It’s time for a short update on my thinking about Playful IAs (the topic of my Euro IA Summit talk). One of the under-served aspects so far is the actual user experience of an architecture that is playful.
Brian Sutton-Smith describes a model describing the ways in which games are experienced in his book Toys as Culture. I first came across this book in (not surprisingly) Rules of Play. He lists five aspects:
- Visual scanning
- Auditory discrimination
- Motor responses
- Perceptual patterns of learning
Of most importance to my subject is the 5th one.
Game design, like the design of emergent IAs is a 2nd order design problem. You can only shape the user’s experience indirectly. One of the most important sources of pleasure for the user is the way you offer feedback on the ways he or she has explored and discovered the information space.
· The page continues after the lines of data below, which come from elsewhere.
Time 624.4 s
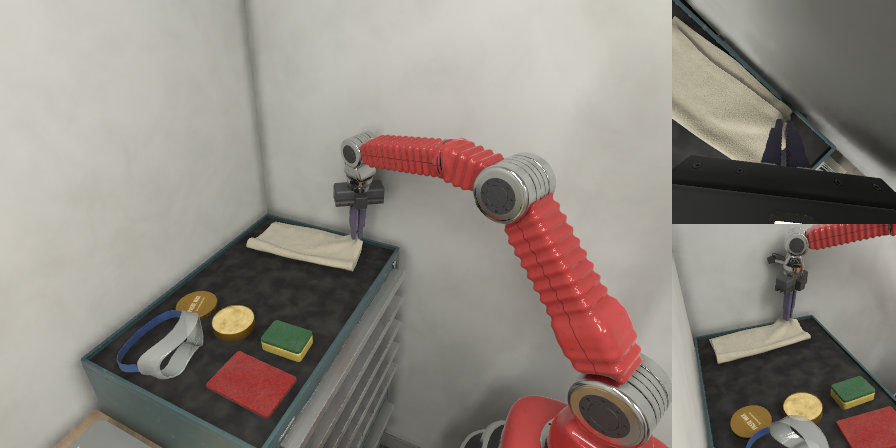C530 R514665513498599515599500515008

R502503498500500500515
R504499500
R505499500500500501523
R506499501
Obviously, I’m not saying you should make the use of your service deliberately hard. However, what I am saying is that if you’re interested in offering a playful experience on the level of IA, then Sutton-Smith’s perceptual patterns of learning is the best suited experiential dimension.
One of the concepts I plan on exploring in my talk at the Euro IA Summit in Barcelona is ‘possibility spaces’. It’s a term used by Will Wright to describe his view of what a game can be — a space that offers multiple routes and outcomes to its explorer. That idea maps nicely with one definition of play that Zimmerman and Salen offer in Rules of Play: ‘free movement within a rigid structure’. Some examples of possibility spaces created by Wright are the well-known games Sim City and The Sims.
I think the idea of possibility spaces can help IAs to get a firmer grip on ways to realize information spaces that are multi-dimensional and (to use a term put forward by Jesse James Garrett) algorithmic. Algorithmic architectures according to Garrett are created ‘on the fly’ based on a set of rules (algorithms) that get their input (ideally) from user behaviour. The example he uses to explain this concept is Amazon.
I’ve found myself in several projects recently that would have benefited from an algorithmic approach. The hard thing is to explain its charms to clients and to get a unified vision of what it means across to the design team. I believe games might be a useful analogy. What do you think?